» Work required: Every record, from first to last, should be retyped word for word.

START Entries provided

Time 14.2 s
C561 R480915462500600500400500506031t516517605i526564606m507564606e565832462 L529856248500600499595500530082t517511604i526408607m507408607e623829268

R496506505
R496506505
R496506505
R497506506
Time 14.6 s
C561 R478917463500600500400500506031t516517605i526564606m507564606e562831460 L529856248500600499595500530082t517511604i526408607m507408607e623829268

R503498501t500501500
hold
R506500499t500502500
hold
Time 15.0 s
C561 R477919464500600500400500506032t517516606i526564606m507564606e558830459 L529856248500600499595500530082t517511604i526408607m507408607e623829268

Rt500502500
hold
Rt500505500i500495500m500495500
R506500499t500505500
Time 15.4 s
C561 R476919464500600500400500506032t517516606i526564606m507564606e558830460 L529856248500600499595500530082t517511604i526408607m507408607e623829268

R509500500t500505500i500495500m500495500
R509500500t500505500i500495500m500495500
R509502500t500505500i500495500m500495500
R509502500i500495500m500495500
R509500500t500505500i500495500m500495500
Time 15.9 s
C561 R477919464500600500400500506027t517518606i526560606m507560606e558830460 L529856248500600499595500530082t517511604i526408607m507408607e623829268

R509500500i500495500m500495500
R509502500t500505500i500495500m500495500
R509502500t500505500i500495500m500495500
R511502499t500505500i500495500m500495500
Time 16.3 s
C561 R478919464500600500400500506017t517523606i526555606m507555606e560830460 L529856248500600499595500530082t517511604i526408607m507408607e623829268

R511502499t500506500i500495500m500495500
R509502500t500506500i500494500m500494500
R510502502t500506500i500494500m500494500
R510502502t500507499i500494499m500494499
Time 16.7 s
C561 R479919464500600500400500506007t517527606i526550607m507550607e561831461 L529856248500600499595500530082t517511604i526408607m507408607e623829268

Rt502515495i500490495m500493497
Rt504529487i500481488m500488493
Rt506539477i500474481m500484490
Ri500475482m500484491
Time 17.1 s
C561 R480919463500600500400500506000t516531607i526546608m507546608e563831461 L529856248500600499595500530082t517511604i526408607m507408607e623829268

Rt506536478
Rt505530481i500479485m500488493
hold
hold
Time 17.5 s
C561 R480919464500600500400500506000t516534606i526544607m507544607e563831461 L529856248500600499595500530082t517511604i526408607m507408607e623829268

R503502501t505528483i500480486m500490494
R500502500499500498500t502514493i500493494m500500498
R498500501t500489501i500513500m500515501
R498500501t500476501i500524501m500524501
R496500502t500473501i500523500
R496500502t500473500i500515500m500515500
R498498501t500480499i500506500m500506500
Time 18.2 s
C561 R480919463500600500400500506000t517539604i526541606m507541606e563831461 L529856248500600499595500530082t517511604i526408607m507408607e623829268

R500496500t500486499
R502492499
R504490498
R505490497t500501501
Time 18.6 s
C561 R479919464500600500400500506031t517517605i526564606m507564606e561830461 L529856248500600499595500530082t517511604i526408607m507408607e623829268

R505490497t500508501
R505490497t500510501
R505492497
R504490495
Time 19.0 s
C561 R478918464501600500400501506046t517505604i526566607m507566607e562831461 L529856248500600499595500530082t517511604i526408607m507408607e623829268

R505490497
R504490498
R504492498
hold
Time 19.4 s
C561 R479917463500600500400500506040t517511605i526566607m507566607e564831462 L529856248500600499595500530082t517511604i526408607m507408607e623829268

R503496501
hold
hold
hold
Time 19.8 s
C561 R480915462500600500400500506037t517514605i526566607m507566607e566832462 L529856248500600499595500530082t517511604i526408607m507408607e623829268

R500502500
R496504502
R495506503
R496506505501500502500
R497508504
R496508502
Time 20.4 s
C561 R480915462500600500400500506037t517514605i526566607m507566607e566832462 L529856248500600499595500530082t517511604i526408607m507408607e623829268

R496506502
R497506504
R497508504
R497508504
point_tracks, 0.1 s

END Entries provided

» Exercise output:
Time 14.2 s
C561 R480915462500600500400500506031t516517605i526564606m507564606e565832462 L529856248500600499595500530082t517511604i526408607m507408607e623829268

R496506505
R496506505
R496506505
R497506506
Time 14.6 s
C561 R478917463500600500400500506031t516517605i526564606m507564606e562831460 L529856248500600499595500530082t517511604i526408607m507408607e623829268

R503498501t500501500
hold
R506500499t500502500
hold
Time 15.0 s
C561 R477919464500600500400500506032t517516606i526564606m507564606e558830459 L529856248500600499595500530082t517511604i526408607m507408607e623829268

Rt500502500
hold
Rt500505500i500495500m500495500
R506500499t500505500
Time 15.4 s
C561 R476919464500600500400500506032t517516606i526564606m507564606e558830460 L529856248500600499595500530082t517511604i526408607m507408607e623829268

R509500500t500505500i500495500m500495500
R509500500t500505500i500495500m500495500
R509502500t500505500i500495500m500495500
R509502500i500495500m500495500
R509500500t500505500i500495500m500495500
Time 15.9 s
C561 R477919464500600500400500506027t517518606i526560606m507560606e558830460 L529856248500600499595500530082t517511604i526408607m507408607e623829268

R509500500i500495500m500495500
R509502500t500505500i500495500m500495500
R509502500t500505500i500495500m500495500
R511502499t500505500i500495500m500495500
Time 16.3 s
C561 R478919464500600500400500506017t517523606i526555606m507555606e560830460 L529856248500600499595500530082t517511604i526408607m507408607e623829268

R511502499t500506500i500495500m500495500
R509502500t500506500i500494500m500494500
R510502502t500506500i500494500m500494500
R510502502t500507499i500494499m500494499
Time 16.7 s
C561 R479919464500600500400500506007t517527606i526550607m507550607e561831461 L529856248500600499595500530082t517511604i526408607m507408607e623829268

Rt502515495i500490495m500493497
Rt504529487i500481488m500488493
Rt506539477i500474481m500484490
Ri500475482m500484491
Time 17.1 s
C561 R480919463500600500400500506000t516531607i526546608m507546608e563831461 L529856248500600499595500530082t517511604i526408607m507408607e623829268

Rt506536478
Rt505530481i500479485m500488493
hold
hold
Time 17.5 s
C561 R480919464500600500400500506000t516534606i526544607m507544607e563831461 L529856248500600499595500530082t517511604i526408607m507408607e623829268

R503502501t505528483i500480486m500490494
R500502500499500498500t502514493i500493494m500500498
R498500501t500489501i500513500m500515501
R498500501t500476501i500524501m500524501
R496500502t500473501i500523500
R496500502t500473500i500515500m500515500
R498498501t500480499i500506500m500506500
Time 18.2 s
C561 R480919463500600500400500506000t517539604i526541606m507541606e563831461 L529856248500600499595500530082t517511604i526408607m507408607e623829268

R500496500t500486499
R502492499
R504490498
R505490497t500501501
Time 18.6 s
C561 R479919464500600500400500506031t517517605i526564606m507564606e561830461 L529856248500600499595500530082t517511604i526408607m507408607e623829268

R505490497t500508501
R505490497t500510501
R505492497
R504490495
Time 19.0 s
C561 R478918464501600500400501506046t517505604i526566607m507566607e562831461 L529856248500600499595500530082t517511604i526408607m507408607e623829268

R505490497
R504490498
R504492498
hold
Time 19.4 s
C561 R479917463500600500400500506040t517511605i526566607m507566607e564831462 L529856248500600499595500530082t517511604i526408607m507408607e623829268

R503496501
hold
hold
hold
Time 19.8 s
C561 R480915462500600500400500506037t517514605i526566607m507566607e566832462 L529856248500600499595500530082t517511604i526408607m507408607e623829268

R500502500
R496504502
R495506503
R496506505501500502500
R497508504
R496508502
Time 20.4 s
C561 R480915462500600500400500506037t517514605i526566607m507566607e566832462 L529856248500600499595500530082t517511604i526408607m507408607e623829268

R496506502
R497506504
R497508504
R497508504
point_tracks, 0.1 s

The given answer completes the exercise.